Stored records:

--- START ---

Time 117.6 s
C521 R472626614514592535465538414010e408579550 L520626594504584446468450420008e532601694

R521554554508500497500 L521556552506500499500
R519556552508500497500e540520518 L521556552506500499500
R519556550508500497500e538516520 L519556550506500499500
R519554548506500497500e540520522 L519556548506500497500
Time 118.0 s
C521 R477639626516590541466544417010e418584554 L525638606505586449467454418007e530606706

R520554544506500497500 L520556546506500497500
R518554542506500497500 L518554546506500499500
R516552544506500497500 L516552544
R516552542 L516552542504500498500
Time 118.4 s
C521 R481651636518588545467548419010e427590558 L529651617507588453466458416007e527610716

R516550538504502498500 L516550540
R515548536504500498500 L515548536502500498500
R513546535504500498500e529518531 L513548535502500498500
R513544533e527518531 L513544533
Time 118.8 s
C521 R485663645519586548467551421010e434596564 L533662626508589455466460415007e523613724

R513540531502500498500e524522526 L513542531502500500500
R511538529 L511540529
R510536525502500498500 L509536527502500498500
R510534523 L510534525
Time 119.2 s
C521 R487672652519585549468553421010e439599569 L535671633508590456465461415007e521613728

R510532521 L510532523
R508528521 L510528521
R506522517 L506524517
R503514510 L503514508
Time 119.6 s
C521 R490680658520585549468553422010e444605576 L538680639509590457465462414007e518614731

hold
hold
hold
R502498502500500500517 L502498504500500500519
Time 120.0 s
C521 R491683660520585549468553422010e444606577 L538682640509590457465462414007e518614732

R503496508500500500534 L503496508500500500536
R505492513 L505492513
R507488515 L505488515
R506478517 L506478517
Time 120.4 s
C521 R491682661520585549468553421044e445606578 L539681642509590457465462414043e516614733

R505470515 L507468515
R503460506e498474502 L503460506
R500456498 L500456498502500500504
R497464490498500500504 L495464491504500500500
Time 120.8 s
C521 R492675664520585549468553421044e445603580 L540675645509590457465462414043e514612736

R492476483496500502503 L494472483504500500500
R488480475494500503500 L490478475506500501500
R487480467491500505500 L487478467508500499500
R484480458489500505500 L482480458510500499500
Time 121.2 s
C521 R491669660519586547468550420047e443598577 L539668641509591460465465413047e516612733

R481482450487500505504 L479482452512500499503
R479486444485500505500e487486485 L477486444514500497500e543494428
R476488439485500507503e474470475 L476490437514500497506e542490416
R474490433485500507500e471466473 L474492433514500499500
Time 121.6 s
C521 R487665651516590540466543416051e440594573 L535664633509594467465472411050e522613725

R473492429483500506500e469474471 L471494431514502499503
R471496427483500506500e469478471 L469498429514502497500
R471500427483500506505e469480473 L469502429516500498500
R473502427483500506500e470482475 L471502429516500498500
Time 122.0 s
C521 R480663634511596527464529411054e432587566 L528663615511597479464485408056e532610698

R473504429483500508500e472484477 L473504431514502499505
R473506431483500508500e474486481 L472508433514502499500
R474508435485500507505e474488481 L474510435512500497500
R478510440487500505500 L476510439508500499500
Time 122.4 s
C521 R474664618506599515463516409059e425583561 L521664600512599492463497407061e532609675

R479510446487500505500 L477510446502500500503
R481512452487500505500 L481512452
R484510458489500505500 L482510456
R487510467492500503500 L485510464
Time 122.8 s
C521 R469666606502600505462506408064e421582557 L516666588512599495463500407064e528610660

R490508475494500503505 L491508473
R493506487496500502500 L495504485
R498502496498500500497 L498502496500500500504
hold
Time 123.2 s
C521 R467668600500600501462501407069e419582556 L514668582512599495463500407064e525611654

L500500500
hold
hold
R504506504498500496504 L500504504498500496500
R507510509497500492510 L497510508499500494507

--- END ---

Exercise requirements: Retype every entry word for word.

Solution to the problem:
Time 117.6 s
C521 R472626614514592535465538414010e408579550 L520626594504584446468450420008e532601694

R521554554508500497500 L521556552506500499500
R519556552508500497500e540520518 L521556552506500499500
R519556550508500497500e538516520 L519556550506500499500
R519554548506500497500e540520522 L519556548506500497500
Time 118.0 s
C521 R477639626516590541466544417010e418584554 L525638606505586449467454418007e530606706

R520554544506500497500 L520556546506500497500
R518554542506500497500 L518554546506500499500
R516552544506500497500 L516552544
R516552542 L516552542504500498500
Time 118.4 s
C521 R481651636518588545467548419010e427590558 L529651617507588453466458416007e527610716

R516550538504502498500 L516550540
R515548536504500498500 L515548536502500498500
R513546535504500498500e529518531 L513548535502500498500
R513544533e527518531 L513544533
Time 118.8 s
C521 R485663645519586548467551421010e434596564 L533662626508589455466460415007e523613724

R513540531502500498500e524522526 L513542531502500500500
R511538529 L511540529
R510536525502500498500 L509536527502500498500
R510534523 L510534525
Time 119.2 s
C521 R487672652519585549468553421010e439599569 L535671633508590456465461415007e521613728

R510532521 L510532523
R508528521 L510528521
R506522517 L506524517
R503514510 L503514508
Time 119.6 s
C521 R490680658520585549468553422010e444605576 L538680639509590457465462414007e518614731

hold
hold
hold
R502498502500500500517 L502498504500500500519
Time 120.0 s
C521 R491683660520585549468553422010e444606577 L538682640509590457465462414007e518614732

R503496508500500500534 L503496508500500500536
R505492513 L505492513
R507488515 L505488515
R506478517 L506478517
Time 120.4 s
C521 R491682661520585549468553421044e445606578 L539681642509590457465462414043e516614733

R505470515 L507468515
R503460506e498474502 L503460506
R500456498 L500456498502500500504
R497464490498500500504 L495464491504500500500
Time 120.8 s
C521 R492675664520585549468553421044e445603580 L540675645509590457465462414043e514612736

R492476483496500502503 L494472483504500500500
R488480475494500503500 L490478475506500501500
R487480467491500505500 L487478467508500499500
R484480458489500505500 L482480458510500499500
Time 121.2 s
C521 R491669660519586547468550420047e443598577 L539668641509591460465465413047e516612733

R481482450487500505504 L479482452512500499503
R479486444485500505500e487486485 L477486444514500497500e543494428
R476488439485500507503e474470475 L476490437514500497506e542490416
R474490433485500507500e471466473 L474492433514500499500
Time 121.6 s
C521 R487665651516590540466543416051e440594573 L535664633509594467465472411050e522613725

R473492429483500506500e469474471 L471494431514502499503
R471496427483500506500e469478471 L469498429514502497500
R471500427483500506505e469480473 L469502429516500498500
R473502427483500506500e470482475 L471502429516500498500
Time 122.0 s
C521 R480663634511596527464529411054e432587566 L528663615511597479464485408056e532610698

R473504429483500508500e472484477 L473504431514502499505
R473506431483500508500e474486481 L472508433514502499500
R474508435485500507505e474488481 L474510435512500497500
R478510440487500505500 L476510439508500499500
Time 122.4 s
C521 R474664618506599515463516409059e425583561 L521664600512599492463497407061e532609675

R479510446487500505500 L477510446502500500503
R481512452487500505500 L481512452
R484510458489500505500 L482510456
R487510467492500503500 L485510464
Time 122.8 s
C521 R469666606502600505462506408064e421582557 L516666588512599495463500407064e528610660

R490508475494500503505 L491508473
R493506487496500502500 L495504485
R498502496498500500497 L498502496500500500504
hold
Time 123.2 s
C521 R467668600500600501462501407069e419582556 L514668582512599495463500407064e525611654

L500500500
hold
hold
R504506504498500496504 L500504504498500496500
R507510509497500492510 L497510508499500494507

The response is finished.